What follows is a list of questions to ask potential victims, whose answers could help in assessing the likelyhood of actual fraud, combined with suspicious transfers observed from the banking institution side and other fraud indicators:

• Do you remember if you have recently installed any new application? Was that application installed from Google Play store or from a third-party source?

The first step in any infection chain is the installation of a new application, may that application be a dropper or the malware itself. In addition, applications installed from sources other than Google Play Store, like third-party markets or websites, are more likely to be dangerous. As previously discussed, installing from Google Play Store is not fully safe either, but it is still preferable to the alternative.

• Have you given some unusual permission or enabled something (like for example Accessibility Services)?

Most modern Android malware is able to grant itself all the permissions required to execute its nefarious code. However, in order to do so, the user will have to manually grant one single privilege to the malware. That is the Accessibility Services privilige. Without this, the malware is not able to interact with the UI and simulate button clicks and text inputs.

• Was your device acting strangely? Examples of this might be: flashing screens, blinking windows, login asked for the first time in a while.

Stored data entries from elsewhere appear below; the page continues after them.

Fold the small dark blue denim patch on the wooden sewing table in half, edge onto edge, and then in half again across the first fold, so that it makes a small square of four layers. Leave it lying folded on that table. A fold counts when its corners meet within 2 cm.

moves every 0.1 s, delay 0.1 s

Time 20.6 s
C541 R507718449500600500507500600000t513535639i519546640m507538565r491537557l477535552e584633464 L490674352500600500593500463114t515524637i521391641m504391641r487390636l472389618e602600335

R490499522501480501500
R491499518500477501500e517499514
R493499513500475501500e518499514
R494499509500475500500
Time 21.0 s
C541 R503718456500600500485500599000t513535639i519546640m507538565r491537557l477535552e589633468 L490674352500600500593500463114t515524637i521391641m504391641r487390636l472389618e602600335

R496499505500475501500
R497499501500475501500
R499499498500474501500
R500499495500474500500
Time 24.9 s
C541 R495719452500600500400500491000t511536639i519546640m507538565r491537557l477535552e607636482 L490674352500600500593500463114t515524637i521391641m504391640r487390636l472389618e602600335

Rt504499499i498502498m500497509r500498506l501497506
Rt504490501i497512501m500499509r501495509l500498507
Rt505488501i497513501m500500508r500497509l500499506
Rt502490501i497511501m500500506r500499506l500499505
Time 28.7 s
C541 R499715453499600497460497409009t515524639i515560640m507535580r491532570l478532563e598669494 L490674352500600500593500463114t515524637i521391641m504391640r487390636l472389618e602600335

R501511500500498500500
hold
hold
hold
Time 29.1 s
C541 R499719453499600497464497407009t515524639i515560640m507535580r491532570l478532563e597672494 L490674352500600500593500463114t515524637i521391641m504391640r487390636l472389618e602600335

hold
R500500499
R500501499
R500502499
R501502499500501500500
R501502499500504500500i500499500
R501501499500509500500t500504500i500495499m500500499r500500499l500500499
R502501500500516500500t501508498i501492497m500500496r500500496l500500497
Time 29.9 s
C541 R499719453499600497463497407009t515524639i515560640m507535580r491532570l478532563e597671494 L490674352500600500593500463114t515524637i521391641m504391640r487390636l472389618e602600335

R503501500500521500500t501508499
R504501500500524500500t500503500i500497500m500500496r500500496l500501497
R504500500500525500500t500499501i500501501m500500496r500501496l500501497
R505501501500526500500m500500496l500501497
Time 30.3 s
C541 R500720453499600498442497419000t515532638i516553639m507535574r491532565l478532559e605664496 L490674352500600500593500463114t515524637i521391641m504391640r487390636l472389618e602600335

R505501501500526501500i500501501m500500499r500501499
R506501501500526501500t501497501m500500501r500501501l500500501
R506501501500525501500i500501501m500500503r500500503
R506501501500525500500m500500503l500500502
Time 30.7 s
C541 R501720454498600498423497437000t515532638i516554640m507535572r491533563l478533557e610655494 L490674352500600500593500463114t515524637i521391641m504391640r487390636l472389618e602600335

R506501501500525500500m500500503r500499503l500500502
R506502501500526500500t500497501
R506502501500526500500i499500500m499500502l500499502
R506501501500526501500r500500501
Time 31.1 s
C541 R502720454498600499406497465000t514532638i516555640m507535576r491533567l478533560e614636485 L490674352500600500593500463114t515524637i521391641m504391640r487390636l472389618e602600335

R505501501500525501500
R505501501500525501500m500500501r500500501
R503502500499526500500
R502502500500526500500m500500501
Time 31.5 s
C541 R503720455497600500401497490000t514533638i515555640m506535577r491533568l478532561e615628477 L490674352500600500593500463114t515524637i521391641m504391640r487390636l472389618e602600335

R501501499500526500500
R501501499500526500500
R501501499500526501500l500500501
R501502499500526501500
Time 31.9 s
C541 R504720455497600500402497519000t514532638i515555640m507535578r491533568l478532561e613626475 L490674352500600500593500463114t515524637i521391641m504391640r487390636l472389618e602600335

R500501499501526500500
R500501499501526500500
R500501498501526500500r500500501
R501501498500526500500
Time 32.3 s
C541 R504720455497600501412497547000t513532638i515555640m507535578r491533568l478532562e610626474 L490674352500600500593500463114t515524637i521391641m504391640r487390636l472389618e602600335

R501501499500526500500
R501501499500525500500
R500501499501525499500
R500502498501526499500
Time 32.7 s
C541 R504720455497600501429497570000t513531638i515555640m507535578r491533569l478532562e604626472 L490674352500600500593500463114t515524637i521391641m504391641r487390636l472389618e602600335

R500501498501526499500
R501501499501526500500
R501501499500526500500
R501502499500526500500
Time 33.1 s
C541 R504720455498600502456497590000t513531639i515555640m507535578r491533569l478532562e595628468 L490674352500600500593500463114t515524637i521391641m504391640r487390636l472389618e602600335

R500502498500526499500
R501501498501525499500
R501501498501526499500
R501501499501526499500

When malware executes, it will grant itself a series of permissions needed to interact with the system, like the permission to manage SMS, Notifications, Camera, and so on. To do so, it will generate a pop up on the screen and then automatically click it thanks to Accessibility Services. To the user, this behaviour will look like a series of screens popping up and disappearing instantly.

• Were you contacted by your bank?

Criminals also often impersonate technical assistance personnel of the bank to convince users to install malware on their device. In these cases, the operator will ask to install some application that could be either malware or Remote Access Software that will grant criminals full access to the device.

In case of confirmed infection, what should a customer do?

Unfortunately, there is no silver bullet in case of infection. Different malware operates differently, and for the average user, uninstalling the malware can be very hard if not impossible. In this cases, the only process that we can recommend is a full factory reset of the device together with a change of all credentials, both for banking applications as well as social media apps and cryptowallets.

How to mitigate risks?

With the growing number of active malware families that can perform On-Device Fraud, it has become a challenge for fraud prevention/detection departments to prevent and investigate fraud coming from the same device that customer uses every day. To understand the real impact and prevent losses a proper solution should be in place to gain visibility on the malware infecting customers’ devices. Moreover, solution should provide visibility not only on the known malware or already seen samples of it (so-called hash-based detection) but to detect unknown malware relying on its malicious behaviour. Such approach allows to have full picture of possible risks that can be properly mitigated.

Proper on-device detection of malware also helps to gain visibility on distribution channels and proactively notify customers about new distribution campaigns to raise their awareness. Powered with continuous authentication based on behavioural biometrics, such solution becomes a great source of TI-based risk-score for every account and makes fraud detection and prevention easier for financial organisations.